Тут нужны разъяснения. Стоит вкратце поведать историю ее полоумной семейки. Не корите за качество изложения: жизнь сплошь и рядом черпает сюжеты из похлебки грошовых романов.
Как вам такое начало? Знатный род, обедневший настолько, что потомкам его остается облизывать масло с портретов насупленных предков, решает связать себя узами брака с голодранцами громкой испанской фамилии. Отчаявшись обеспечить союз своей чести с чужими деньгами, обе чести (обделенные красотой еще больше, чем приданым или наследством, а на такую затравку деньга не клюет) принуждены обручить меж собой две гордыни.
После скромной и чопорной свадьбы родители, вытряхнув крохи монетного звона из кошельков с вензелями, отправляют своих окольцованных отпрысков в путешествие по странам Магриба. Переплыв Гибралтар на пароме, новобрачные сходят на берег с шестью чемоданами и заготовленной медью, на которую сразу же открывают охоту ватаги ухватистых боев. Север Африки на Африку мало похож, с облегчением признаются молодожены друг другу и время от времени даже держатся за руки. Они осваиваются с новой обувью, острыми блюдами и белыми балахонами, в которые облачаются молчаливые призраки, чтобы рядиться людьми в этом белом придатке песков. В гостиницах первым делом приходится проверять наличие в номере умывальника, а по ночам под морзянку клаксонов молиться на вентиляторы. Здесь, конечно, совсем не Испания, но иногда весьма мило: милые ослики прядают мило ушами. Торговцы с милой улыбкой обмишуривают туристов и мило хохочут, уличенные теми в обмане. Близорукие комнатки в дальнозорких отелях пахнут пряностями и пустыней – так же, как чай по утрам, подаваемый с кальяном и сладостями. Если не раздражаться по мелочам, тараканий шорох почти незаметен, а визгливая ругань возчиков с продавцами воды под окном отвлекает от утренней скуки. Экзотичность маршрута не гарантирует подобающего комфорта, зато с лихвой окупается дешевизной вояжа, утомиться которым новобрачные не успевают. В Танжере их застает телеграмма, оповещающая, что они сделались старше на целое поколение. Жестянка “сеата” разбилась в лепешку, врезавшись в молоковоз на обратном пути из Севильи (родового гнезда жениха) в Памплону (родовое поместье невесты), где квартет пращуров собирался отпраздновать день рождения тещи. Так, в течение одной лишь недели молодым удается жениться, лишиться невинности, зачать ребенка и осиротеть. То, другое и третье совершается ими без всякого пыла. Акт четвертый они принимают как кульминацию первых.

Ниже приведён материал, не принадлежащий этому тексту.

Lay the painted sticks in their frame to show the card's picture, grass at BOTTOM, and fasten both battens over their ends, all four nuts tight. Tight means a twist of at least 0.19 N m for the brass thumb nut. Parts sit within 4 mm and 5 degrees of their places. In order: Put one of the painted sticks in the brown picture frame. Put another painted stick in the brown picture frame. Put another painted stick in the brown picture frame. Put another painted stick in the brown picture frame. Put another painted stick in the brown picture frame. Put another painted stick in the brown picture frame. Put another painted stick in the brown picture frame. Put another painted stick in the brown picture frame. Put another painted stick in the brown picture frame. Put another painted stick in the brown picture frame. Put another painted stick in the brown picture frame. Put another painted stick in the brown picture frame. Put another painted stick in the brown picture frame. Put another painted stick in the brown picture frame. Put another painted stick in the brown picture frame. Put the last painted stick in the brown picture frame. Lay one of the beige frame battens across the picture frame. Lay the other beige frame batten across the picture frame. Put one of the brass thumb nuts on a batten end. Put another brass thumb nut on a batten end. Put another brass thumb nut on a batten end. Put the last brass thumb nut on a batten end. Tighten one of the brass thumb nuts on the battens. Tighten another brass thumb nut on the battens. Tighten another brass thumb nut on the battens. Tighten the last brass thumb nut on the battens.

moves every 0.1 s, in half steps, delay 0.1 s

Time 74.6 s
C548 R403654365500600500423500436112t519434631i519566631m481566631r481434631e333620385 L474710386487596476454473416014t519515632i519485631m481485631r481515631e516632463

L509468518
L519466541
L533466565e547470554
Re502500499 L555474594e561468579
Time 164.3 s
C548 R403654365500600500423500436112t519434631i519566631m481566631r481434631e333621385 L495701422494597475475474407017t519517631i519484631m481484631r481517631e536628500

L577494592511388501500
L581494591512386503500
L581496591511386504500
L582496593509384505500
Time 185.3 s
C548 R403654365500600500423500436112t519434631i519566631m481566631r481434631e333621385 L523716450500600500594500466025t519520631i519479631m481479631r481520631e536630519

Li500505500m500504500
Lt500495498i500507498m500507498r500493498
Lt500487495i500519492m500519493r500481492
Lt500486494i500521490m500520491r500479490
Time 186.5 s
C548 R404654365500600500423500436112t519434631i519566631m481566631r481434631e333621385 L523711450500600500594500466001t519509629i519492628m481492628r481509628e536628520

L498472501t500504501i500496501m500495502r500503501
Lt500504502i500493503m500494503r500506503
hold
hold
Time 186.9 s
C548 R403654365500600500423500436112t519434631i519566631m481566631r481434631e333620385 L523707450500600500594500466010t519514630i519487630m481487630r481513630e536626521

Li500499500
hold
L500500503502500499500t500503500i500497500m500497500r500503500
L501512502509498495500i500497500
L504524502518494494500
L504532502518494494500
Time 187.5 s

Молодой какое-то время снятся кошмары про кровь с молоком. Они ползут по асфальту рекой, переползая из месяца в месяц, так что когда рождается Анна и акушерка, похлопав младенца по попке, ликует: “Полюбуйтесь на это пухлое чудо! Чем не кровь с молоком?!” – с роженицей случается срыв. В итоге малышка отлучена от груди прежде, чем ее вкусила.

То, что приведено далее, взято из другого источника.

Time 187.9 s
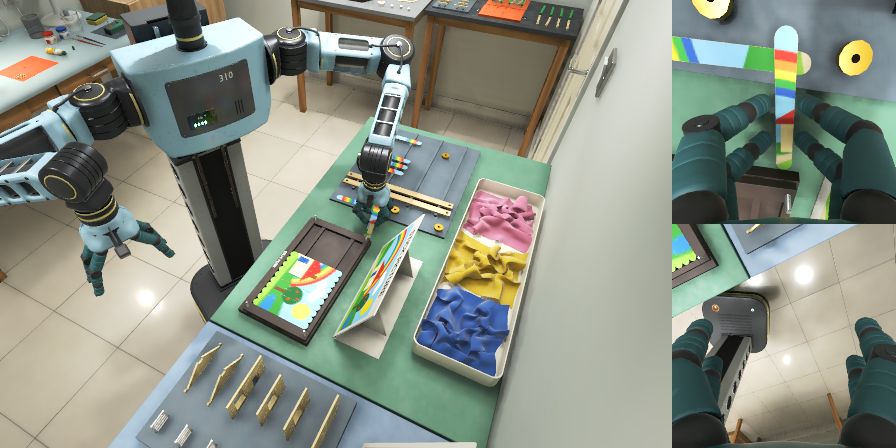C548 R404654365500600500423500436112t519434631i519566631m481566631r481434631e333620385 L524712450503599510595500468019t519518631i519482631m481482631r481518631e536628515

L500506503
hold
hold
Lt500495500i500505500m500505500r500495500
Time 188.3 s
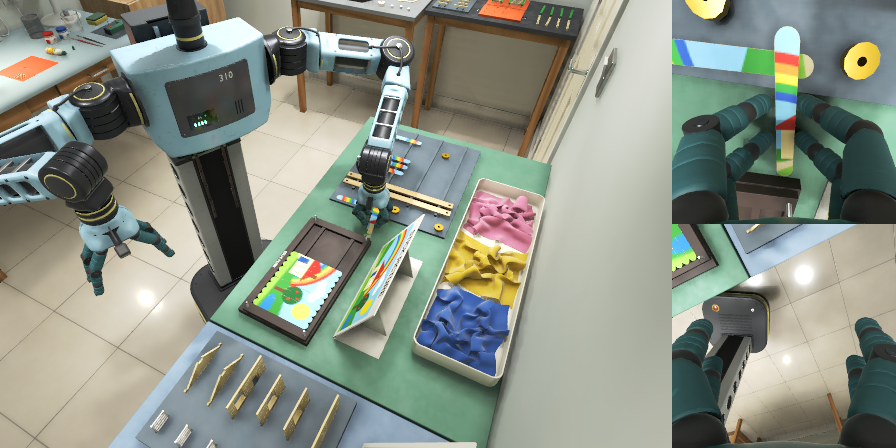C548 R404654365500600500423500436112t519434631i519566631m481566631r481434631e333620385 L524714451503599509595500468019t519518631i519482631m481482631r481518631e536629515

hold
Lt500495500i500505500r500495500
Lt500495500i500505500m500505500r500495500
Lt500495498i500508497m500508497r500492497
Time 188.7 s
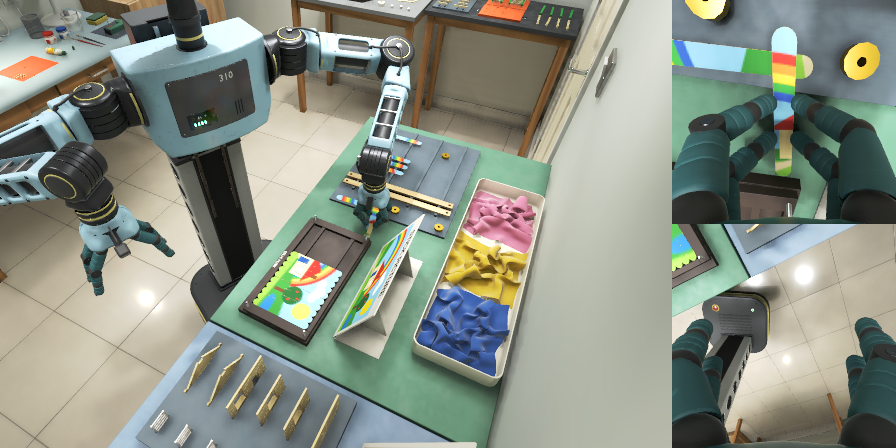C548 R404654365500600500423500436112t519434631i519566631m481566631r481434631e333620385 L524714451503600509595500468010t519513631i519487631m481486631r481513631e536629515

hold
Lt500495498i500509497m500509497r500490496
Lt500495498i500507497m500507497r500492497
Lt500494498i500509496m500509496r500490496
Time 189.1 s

Пока дочь подрастает, мать убывает. Сначала она лишается пальца, отчекрыжив фаланги дверцей такси. Потом – мочки уха, откушенной фаворитом ротвейлером, поплатившимся жизнью на заднем дворе (как человек чести, отец Анны не мог не воздать по заслугам обидчику, кем бы тот ни был, если только он не был самим отцом Анны). Потом следует очередь глаза: его мать теряет, напоровшись на лыжную палку супруга. Отныне к услугам гостей стеклянный протез (взгляд такой ледяной, словно примерз навсегда к той лыжне, поясняет мне Анна); для домочадцев по-свойски – повязка пирата. Потом настает черед скальпеля: мать забирают в больницу, где отнимают левую грудь, а спустя год – и грудь правую с горстью вызревших метастаз (месть за дочь, думаю я, за украденное молоко; никакая не месть, поправляет вслух Анна, а испытание – для меня: смогу ли ее полюбить за страдания… не смогла). Потом мать падает с лестницы, повреждает три позвонка и обзаводится хромотой. У нее вырезают кисту, желчный пузырь и аппендикс. Все чаще в тарелочке с тапас она оставляет какой-нибудь зуб. Ее худоба напоминает прозрачное платье скелета. Мать столько курит, что ей удаляют и легкое. Она так худа и уродлива, что превращается в минималистский шедевр. Пока вянет жизнь, смерть цветет в ней размашистой графикой и с каждым днем хорошеет. Мать харкает кровью, а перед самой кончиной, чтобы заткнуть глотку кашлю, просит подать молоко. Пальцы роняют стакан. Он катится по полу, разбрызгивая молоко по доскам. Сверху капает кровь, но ее на белом не видно. Видно ее в уголке приоткрытого рта. Проложив к подбородку дорожку, она разбивается о подлокотник и рассыпает повсюду молекулы пустоты. Все закончено, думает Анна и смотрит, как дотлевает в пепельнице сигарета, еще вышептывающая дымок мундштуком. Когда дым стирается, дочь целует мать в лоб и идет за отцом.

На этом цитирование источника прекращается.